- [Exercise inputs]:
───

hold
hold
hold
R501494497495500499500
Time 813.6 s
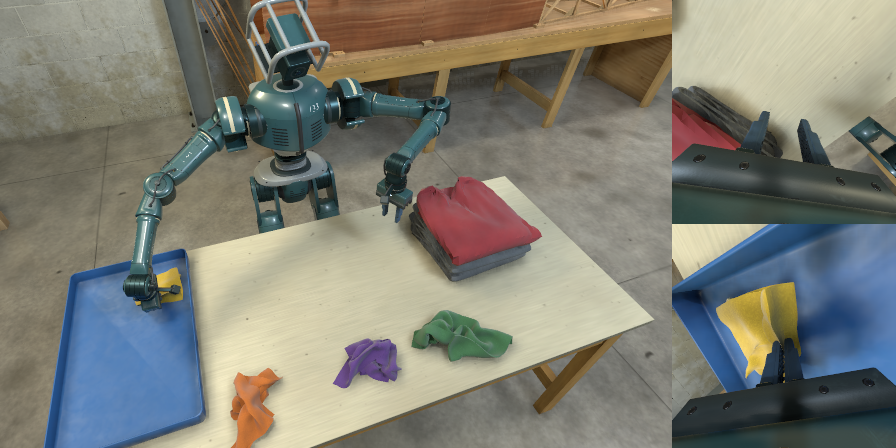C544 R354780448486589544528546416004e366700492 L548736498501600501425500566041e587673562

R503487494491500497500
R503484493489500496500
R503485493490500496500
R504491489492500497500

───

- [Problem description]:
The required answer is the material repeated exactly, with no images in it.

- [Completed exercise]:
hold
hold
hold
R501494497495500499500
Time 813.6 s
C544 R354780448486589544528546416004e366700492 L548736498501600501425500566041e587673562

R503487494491500497500
R503484493489500496500
R503485493490500496500
R504491489492500497500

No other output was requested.